How does Save to Notion reduce the effort between finding information online and storing it for later use?

It clips entire pages into a chosen Notion workspace with a few clicks, and it lets users customize properties for each clip—like custom page titles, workflow status, and cover images. After capture, users can highlight text on the page, right-click, and add a highlight that automatically exports into the specified Notion page. That means both page-level capture and quote-level capture land in the same structured place with minimal manual reorganization.

What makes Napkin’s approach different from simple clipping and saving?

Napkin connects clips through AI-generated tags rather than leaving them as isolated fragments. When users highlight text and send it to Napkin, the clip appears in a map view and is organized into clusters based on similar tags. During review, Napkin pulls up similar notes to encourage new associations, and users can confirm or remove tags in an inbox before finalizing organization.

How do “stacks” in Napkin support turning notes into actual outputs like outlines or chapters?

Napkin allows users to drag and drop notes into a sidebar and organize them freely into “stacks.” Those stacks can be arranged as chapters for a book idea or as an outline for a blog. The goal is to move from scattered clips to a structured draft-ready arrangement.

Why is Apple Notes positioned as a capture tool rather than a full organization system?

Apple Notes is optimized for speed: users can write quick thoughts on a phone using voice dictation and a swipe keyboard, and on macOS they can use a quick note overlay that stays on top of other windows. The limitation is organization for later processing—notes can get buried in the notepad, which can make review feel overwhelming compared with Notion or Napkin’s structured capture and clustering.

What practical limitation does Napkin’s mobile app introduce for commuting-style review?
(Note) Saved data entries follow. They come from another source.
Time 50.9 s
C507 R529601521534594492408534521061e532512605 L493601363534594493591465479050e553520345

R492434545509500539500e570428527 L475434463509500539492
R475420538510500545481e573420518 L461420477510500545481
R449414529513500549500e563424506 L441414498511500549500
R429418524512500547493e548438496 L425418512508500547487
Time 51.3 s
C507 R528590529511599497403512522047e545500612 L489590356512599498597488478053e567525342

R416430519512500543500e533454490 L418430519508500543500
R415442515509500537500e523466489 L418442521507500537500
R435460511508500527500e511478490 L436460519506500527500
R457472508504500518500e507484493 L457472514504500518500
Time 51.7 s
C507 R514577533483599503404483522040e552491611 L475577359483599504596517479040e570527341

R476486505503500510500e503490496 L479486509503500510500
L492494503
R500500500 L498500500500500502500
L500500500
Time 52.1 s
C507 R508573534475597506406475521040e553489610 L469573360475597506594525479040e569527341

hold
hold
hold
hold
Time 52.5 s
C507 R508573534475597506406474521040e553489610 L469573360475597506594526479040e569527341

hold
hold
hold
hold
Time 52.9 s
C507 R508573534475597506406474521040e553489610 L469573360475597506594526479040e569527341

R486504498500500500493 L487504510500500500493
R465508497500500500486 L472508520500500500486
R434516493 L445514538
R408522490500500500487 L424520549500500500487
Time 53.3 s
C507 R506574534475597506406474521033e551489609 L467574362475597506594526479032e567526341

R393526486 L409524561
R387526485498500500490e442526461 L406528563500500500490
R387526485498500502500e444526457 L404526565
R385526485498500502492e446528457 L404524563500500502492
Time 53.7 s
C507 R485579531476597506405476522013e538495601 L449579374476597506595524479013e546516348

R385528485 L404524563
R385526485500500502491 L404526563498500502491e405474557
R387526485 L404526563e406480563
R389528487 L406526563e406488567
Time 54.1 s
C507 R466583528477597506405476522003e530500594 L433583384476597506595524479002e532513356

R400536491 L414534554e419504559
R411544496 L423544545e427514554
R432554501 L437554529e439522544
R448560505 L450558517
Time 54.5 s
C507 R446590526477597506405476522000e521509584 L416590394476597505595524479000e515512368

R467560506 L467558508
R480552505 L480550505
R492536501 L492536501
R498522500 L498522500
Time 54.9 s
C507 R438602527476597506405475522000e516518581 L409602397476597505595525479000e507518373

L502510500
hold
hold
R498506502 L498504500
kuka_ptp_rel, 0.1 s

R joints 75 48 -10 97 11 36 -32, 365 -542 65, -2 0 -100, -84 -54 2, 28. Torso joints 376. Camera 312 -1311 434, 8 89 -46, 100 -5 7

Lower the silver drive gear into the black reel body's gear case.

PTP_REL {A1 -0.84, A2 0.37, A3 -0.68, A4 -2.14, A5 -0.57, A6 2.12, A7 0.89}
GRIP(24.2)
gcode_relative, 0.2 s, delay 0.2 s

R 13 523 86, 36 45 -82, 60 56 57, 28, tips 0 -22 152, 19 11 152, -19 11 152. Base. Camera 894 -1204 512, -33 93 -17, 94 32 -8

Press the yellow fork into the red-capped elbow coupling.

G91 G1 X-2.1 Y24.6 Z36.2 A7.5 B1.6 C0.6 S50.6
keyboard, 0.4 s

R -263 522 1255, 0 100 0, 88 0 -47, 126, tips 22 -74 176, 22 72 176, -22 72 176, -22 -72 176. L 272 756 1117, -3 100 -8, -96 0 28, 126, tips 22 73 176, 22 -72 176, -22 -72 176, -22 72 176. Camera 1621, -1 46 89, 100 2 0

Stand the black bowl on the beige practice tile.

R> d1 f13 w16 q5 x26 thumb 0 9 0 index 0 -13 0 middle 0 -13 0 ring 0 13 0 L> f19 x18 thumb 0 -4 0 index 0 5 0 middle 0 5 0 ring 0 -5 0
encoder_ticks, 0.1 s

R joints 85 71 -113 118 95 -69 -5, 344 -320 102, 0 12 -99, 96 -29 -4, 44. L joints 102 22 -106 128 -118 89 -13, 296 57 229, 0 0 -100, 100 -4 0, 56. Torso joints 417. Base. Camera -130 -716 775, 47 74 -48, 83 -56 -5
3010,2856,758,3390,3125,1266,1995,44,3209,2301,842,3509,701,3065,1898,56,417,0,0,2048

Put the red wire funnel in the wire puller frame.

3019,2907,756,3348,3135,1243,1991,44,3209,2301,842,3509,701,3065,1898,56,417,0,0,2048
The mobile app supports copying or writing ideas, but it doesn’t provide the virtual board view on phones. That means users can’t browse the same clustered map and stacks while commuting, even though the desktop experience is designed for that kind of review.

Review Questions

  1. Which specific features of Save to Notion help ensure highlights and page clips end up in the right Notion database entry?
  2. How do AI-generated tags and clustering in Napkin change the way notes are reviewed compared with a traditional list of saved links?
  3. What tradeoff does Apple Notes introduce when compared with Notion and Napkin for later processing and organization?

Key Points

  1. 1

    Use capture tools that store information in a structured system, not just as raw links or fragments.

  2. 2

    Save to Notion supports both page clipping and highlight export into the correct Notion page, reducing manual organization.

  3. 3

    Napkin’s AI-generated tags cluster related notes, making it easier to spot connections during review.

  4. 4

    Napkin’s “stacks” help transform collected clips into outlines or chapter structures for real projects.

  5. 5

    Apple Notes is best for rapid, on-the-go idea capture via voice dictation and quick-note overlays.

  6. 6

    Napkin’s mobile experience is limited by the lack of a virtual board view, which affects on-phone review.

  7. 7

    Choose a capture method that matches the moment: web clipping for research, quick notes for spontaneous thoughts, and structured systems for later synthesis.

Highlights

Save to Notion turns web highlights into organized Notion content automatically, including customizable metadata like workflow status and cover images.
Napkin doesn’t just store clips—it tags them with AI, clusters them by similarity, and surfaces related notes to stimulate new associations.
Apple Notes excels at frictionless capture (voice dictation and quick-note overlays) but can become hard to organize for later processing.
Napkin’s “stacks” provide a bridge from captured notes to structured outlines and chapter planning.